The bigger message is simple: India’s semiconductor future needs more than investment announcements. It needs trained people. Taiwan can help provide that training, but both sides must treat education as a strategic pillar of cooperation, not as a side activity. If India and Taiwan expand student exchanges, joint degrees, internships, scholarships, and university-industry partnerships, Indian students can become the missing human link in the semiconductor partnership. 

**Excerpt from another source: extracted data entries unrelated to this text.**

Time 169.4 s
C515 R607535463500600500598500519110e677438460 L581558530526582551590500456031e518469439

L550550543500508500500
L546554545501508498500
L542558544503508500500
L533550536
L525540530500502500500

Factories may manufacture chips, but people build ecosystems. For Indian students, Taiwan’s semiconductor classrooms can open a pathway into one of the world’s most strategic industries. For Taiwan, Indian students offer a young and skilled talent pool. For India, they can become the human capital needed to turn semiconductor policy into an industrial reality. That is the real win-win: Taiwan shares expertise, India builds capacity, and students become the bridge between ambition and execution. 

Anand Chauhan is a doctoral student in International Politics at National Chung Hsing University, Taiwan, and a recipient of a Ministry of Foreign Affairs scholarship. His research focuses on international relations, public diplomacy, and cross-cultural engagement in Asia.

This article was published as part of the special issue on ‘More Than Chips: Education, Innovation and Strategic Ties between India and Taiwan’.